Comment by Daniel — 4/28/2006 @ 11:25 pm
Ok, Carl. How about this. How about a more advanced version of the technology that starts by monitoring and aiding the body’s defenses first.
So it introduces the bad cells to the body’s immune system and then coaches the body along in building a superior defense — all along keeping an eye out for an infection that starts overpowering the body. If that happens, the bots kick in and begin to neutralize the threat.
Until then, however, the goal is to bolster the body’s own defenses via an advanced training system — one that exposes it to known threats and teaches it how to counter them.
Thoughts?
Comment by Daniel — 4/28/2006 @ 11:38 pm
I wonder if nano tech would make it easier to graft adamantium on your skeletal structure…. Either way, I would rather be skeletor than wolverine. Thats right. Skeletor.

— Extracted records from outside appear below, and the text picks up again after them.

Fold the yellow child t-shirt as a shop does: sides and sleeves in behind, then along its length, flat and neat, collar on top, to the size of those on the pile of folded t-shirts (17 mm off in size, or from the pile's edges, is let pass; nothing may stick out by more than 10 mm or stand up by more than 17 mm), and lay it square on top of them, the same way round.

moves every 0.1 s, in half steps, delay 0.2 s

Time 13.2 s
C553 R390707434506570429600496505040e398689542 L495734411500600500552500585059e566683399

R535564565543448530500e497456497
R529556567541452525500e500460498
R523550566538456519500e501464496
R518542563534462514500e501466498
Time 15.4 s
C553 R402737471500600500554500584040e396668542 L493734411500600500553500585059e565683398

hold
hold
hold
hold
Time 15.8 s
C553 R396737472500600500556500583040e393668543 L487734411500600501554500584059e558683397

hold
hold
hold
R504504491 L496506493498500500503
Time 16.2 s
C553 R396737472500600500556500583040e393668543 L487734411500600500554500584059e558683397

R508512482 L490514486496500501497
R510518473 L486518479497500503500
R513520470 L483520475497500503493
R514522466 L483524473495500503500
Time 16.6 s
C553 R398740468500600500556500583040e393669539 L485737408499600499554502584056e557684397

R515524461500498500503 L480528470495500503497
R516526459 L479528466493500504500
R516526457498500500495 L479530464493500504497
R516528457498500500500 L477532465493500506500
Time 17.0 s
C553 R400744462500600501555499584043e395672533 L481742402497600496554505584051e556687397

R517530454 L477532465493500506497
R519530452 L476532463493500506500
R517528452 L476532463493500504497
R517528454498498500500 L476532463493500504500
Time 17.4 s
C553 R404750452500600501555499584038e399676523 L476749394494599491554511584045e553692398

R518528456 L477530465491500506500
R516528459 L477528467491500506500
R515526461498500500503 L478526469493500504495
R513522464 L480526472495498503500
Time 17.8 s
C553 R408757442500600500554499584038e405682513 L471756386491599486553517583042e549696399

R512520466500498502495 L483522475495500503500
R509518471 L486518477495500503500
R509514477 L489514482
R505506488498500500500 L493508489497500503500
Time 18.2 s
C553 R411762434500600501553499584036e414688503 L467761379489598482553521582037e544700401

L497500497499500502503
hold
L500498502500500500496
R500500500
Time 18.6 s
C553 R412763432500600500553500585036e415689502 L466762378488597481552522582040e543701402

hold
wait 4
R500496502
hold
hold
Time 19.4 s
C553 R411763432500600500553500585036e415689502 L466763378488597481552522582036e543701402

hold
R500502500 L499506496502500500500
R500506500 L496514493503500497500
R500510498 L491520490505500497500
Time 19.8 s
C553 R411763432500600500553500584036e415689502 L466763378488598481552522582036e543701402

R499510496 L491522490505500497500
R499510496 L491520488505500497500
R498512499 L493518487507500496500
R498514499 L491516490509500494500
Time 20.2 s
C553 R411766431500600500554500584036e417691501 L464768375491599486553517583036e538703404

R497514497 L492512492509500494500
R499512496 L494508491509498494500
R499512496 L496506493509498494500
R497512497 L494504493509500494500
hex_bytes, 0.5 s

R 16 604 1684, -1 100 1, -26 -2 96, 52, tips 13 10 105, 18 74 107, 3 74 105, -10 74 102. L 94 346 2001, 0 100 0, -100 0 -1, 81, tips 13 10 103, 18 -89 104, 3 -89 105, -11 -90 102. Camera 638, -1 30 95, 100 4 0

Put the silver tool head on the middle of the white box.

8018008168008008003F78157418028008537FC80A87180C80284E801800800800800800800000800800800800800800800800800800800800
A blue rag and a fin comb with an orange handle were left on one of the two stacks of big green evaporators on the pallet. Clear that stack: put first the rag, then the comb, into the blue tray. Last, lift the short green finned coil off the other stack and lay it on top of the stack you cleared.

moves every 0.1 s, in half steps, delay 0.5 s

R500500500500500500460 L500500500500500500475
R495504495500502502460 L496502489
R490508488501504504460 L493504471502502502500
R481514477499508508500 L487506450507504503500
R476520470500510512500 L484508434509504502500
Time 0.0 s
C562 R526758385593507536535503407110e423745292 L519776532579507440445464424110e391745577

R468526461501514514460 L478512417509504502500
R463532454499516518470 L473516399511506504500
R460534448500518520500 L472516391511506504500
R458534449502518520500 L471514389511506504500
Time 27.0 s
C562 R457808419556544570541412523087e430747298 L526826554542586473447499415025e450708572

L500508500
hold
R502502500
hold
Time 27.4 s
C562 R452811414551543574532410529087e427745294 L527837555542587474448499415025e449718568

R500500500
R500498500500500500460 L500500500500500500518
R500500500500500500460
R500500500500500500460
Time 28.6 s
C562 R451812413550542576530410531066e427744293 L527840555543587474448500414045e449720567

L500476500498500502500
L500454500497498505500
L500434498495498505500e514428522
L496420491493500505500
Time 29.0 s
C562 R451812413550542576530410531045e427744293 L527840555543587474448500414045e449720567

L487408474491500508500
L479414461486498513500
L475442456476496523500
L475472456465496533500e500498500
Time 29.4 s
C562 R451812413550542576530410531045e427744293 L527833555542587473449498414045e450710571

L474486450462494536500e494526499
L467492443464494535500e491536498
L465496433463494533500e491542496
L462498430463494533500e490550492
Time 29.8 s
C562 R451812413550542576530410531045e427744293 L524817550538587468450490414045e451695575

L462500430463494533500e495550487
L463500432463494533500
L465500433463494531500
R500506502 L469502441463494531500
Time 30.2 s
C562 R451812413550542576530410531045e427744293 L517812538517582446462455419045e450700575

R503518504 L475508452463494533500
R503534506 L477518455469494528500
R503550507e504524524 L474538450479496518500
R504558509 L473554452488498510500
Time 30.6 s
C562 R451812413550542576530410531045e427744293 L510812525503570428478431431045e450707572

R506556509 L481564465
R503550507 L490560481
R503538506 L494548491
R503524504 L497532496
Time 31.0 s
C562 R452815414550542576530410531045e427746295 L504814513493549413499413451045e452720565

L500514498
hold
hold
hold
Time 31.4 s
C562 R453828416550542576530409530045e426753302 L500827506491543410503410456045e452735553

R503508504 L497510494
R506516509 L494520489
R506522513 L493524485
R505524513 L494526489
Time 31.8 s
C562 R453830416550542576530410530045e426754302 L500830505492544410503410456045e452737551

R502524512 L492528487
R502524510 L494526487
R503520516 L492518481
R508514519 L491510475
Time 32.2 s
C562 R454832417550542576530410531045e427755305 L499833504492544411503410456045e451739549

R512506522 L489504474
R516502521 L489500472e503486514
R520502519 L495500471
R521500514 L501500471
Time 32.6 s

Comment by dylan — 4/29/2006 @ 8:19 am
Well, the issue I have with the nanorobotic defense system is that the nanobots must stay in the bloodstream to continue to be effective. The problem is that stuff doesn’t generally stay in the bloodstream long. So, the bots would have to escape the varous ways that things are removed from the blood. Perhaps this is not as big an issue as I imagine, I’m not a biologist, but it seems to me to be a pretty serious issue. Of course eventually these bots will be self-replicating (that is, they will be able to take building blocks from their environment and use them to create copies of themselves). This would have the potential to overcome the body’s cleansing mechanisms.
Who knows. It’s certainly going to be fun watching the advances over the next decades.